C. UNE CONTRACTION DES DÉPENSES CIBLÉE SUR LE PROGRAMME 232 « VIE POLITIQUE » À RAISON DE L'ABSENCE DE SCRUTIN NATIONAL PRÉVU POUR 2025

Le programme 232 « Vie politique » regroupe les crédits destinés à l'aide publique aux partis politiques, à l'organisation et au déroulement des élections, et enfin à la Commission nationale des comptes de campagne des financements politiques (CNCCFP), en charge du contrôle du financement des campagnes électorales et activités politiques.

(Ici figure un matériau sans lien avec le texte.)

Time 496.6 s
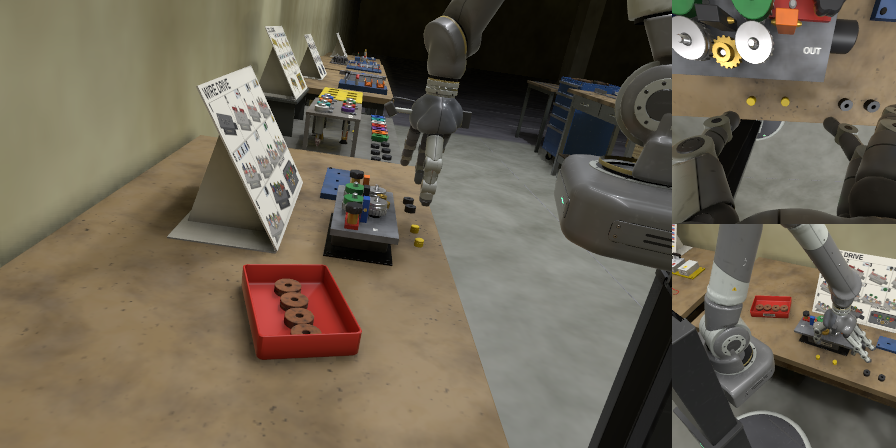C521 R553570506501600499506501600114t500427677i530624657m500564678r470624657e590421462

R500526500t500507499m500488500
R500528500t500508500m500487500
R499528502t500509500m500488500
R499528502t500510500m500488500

Eu égard à leur sensibilité accrue au calendrier électoral, qui détermine le nombre de scrutins à organiser, et de fait, le niveau d'indemnités électorales à verser ainsi que le volume d'activité de la CNCCFP, les crédits de ce programme sont donc logiquement en baisse pour 2025, de plus 157 millions d'euros, soit - 61 % en AE comme en CP, à raison de l'absence de scrutin national.

1. Un financement des partis et groupements politiques maintenu à l'identique

L'article 8 de la loi n° 88-227 du 11 mars 1988 relative à la transparence financière de la vie politique dispose que le montant des financements alloués aux partis et groupement politiques se décomposent en deux fractions, avec, d'une part, une fraction destinée au financement des partis et groupements en fonction de leurs résultats aux élections à l'Assemblée nationale10(*), et, d'autre part, une fraction spécifiquement destinée au financement des partis et groupements aux bénéficiaires de la première fraction représentés au Parlement.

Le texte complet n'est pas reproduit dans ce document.